In this speech we present the Aurora supercomputing architecture, a novel, holistic approach to sustained power and computational efficiency. Large Scale Simulations pose some great challenges with regards to scalability, energy cost, IO/memory/CPU balance and overall system size and require suitable HPC architectures. In this analysis, the design of Aurora will be confronted with each of these challenges and in-depth focus will be put on power efficiency features such as: direct liquid cooling, power conversion strategy and the interplay between software and hardware. Computational efficiency and scalability features will also be presented, with emphasis on the UNA (Unified Network Architecture) which merges three different networks: a 3D Torus, a switched Infiniband network and a three-level synchronization system. Finally, the impact of the technologies used in Aurora on the overall size and complexity of a large scale deployment (overall footprint, cabling) will be compared to the equivalent, traditional approach.

Energy Efficiency Aspects in Cray Supercomputers

Vincent Pel, Cray

Power consumption of large HPC systems is of increasing concern, and consequently numerous efforts are targeted towards improving energy efficiency. A very common metric is Power Usage Effectiveness (PUE), which however only compares relative energy use. A poorly designed system with high energy consumption still may have an excellent PUE value if the data center infrastructure provides effective cooling. Therefore, an absolute metric, such as sustained MFLOPS per watt, needs to be considered as well. This presentation discusses the various aspects Cray is taking into consideration to minimize power consumption, efficiently cool the systems, but also highlights the hardware and software concepts that enable real applications to sustain a high degree of performance.

Energy Management for HPC

Klaus Gottschalk, IBM

The system size in processor numbers and memory size installed in HPC system is raising fast. Even though energy efficiency of processors is increasing, the fast growth of HPC systems make energy consumption a possible problem for the future. This talk presents where the energy is used and how the power consumption can be better managed. It explains the technology available today and possible strategies to improve the power consumption of a single application and also of a complete HPC system.

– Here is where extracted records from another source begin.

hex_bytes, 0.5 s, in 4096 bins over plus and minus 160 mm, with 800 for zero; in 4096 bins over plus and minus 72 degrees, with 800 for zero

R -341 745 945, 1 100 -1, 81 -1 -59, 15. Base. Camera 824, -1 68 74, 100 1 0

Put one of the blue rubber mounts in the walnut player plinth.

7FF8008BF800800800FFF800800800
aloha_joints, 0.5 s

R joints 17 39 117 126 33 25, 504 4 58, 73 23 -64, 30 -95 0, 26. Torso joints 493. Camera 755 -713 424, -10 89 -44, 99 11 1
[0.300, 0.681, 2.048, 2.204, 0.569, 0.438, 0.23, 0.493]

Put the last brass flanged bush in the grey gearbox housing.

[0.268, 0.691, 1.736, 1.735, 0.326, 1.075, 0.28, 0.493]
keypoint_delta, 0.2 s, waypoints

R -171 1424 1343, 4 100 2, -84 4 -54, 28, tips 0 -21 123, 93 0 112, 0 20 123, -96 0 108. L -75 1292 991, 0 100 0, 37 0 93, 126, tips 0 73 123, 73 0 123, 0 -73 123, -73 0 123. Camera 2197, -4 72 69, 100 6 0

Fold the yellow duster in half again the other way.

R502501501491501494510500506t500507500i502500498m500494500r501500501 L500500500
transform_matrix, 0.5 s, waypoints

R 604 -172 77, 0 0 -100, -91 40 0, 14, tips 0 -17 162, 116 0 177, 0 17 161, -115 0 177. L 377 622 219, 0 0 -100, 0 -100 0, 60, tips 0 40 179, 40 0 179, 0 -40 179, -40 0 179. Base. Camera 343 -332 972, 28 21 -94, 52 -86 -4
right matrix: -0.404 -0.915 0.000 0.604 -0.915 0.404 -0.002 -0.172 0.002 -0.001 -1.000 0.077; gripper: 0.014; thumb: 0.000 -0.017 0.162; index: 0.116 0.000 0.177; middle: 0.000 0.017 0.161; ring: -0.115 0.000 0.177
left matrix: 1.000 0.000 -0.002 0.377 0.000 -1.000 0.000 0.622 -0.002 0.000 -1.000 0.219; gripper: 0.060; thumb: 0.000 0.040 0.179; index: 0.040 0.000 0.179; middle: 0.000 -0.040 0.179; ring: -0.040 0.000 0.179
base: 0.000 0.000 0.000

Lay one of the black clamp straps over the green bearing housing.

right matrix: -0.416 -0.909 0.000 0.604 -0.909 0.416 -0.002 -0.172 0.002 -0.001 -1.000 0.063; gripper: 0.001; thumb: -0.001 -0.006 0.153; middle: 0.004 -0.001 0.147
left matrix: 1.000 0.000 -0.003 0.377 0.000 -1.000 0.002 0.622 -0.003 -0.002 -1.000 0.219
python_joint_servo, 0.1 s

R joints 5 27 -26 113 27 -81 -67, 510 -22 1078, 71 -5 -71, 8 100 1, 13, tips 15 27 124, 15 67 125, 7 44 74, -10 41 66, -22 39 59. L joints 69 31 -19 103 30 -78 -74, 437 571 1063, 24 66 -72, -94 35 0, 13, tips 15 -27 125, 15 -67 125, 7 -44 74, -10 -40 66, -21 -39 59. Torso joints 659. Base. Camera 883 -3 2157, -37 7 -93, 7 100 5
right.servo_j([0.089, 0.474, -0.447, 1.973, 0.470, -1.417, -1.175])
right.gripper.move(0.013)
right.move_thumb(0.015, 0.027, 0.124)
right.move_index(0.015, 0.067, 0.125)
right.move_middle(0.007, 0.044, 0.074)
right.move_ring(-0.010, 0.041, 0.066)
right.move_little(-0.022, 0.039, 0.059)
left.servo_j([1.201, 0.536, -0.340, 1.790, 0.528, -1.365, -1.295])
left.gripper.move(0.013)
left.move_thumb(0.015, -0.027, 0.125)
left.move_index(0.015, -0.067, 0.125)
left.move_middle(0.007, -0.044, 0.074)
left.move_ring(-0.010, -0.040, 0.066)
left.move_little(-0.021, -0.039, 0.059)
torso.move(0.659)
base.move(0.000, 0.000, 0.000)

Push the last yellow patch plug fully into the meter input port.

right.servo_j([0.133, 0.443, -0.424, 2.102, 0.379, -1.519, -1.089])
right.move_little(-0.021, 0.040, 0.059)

Hybrid-Core Architectures for Energy-Efficient Computing

Ernst Mutke, Convey

Clock rates for standard X86-64 Processors are basically flat and limit the scalability and performance of many applications. Acceleration is typically done by adding more servers. This drastically increases energy cost to run and cool these larger clusters. In order to counter-act the growing demand for energy and cost, companies today implementing specific hardware accelerators to accelerate specific applications or functions. Convey Computer Corporation has developed the first Hybrid-Core Computer, which closely integrates a standard x86 processor with a hardware accelerator that implements application-specific instructions on a FPGA based Co-processor. With this approach, instead of stacking up more servers in the data center and watching power, cooling, cabling and datacenter space costs skyrocket, users can get a lot more performance for specific applications while actually reducing hardware, energy, cabling and footprint expenditures.

How green is red?

Roland Rambau, Oracle

Energy efficiency isn't just a chip or a hardware problem. It is a virtualization problem, an OS problem, a systems management problem, a networking problem, and a storage problem. This presentation provides pointers to many of the topics where Oracle is currently engaged and can help to improve energy efficiency in computing.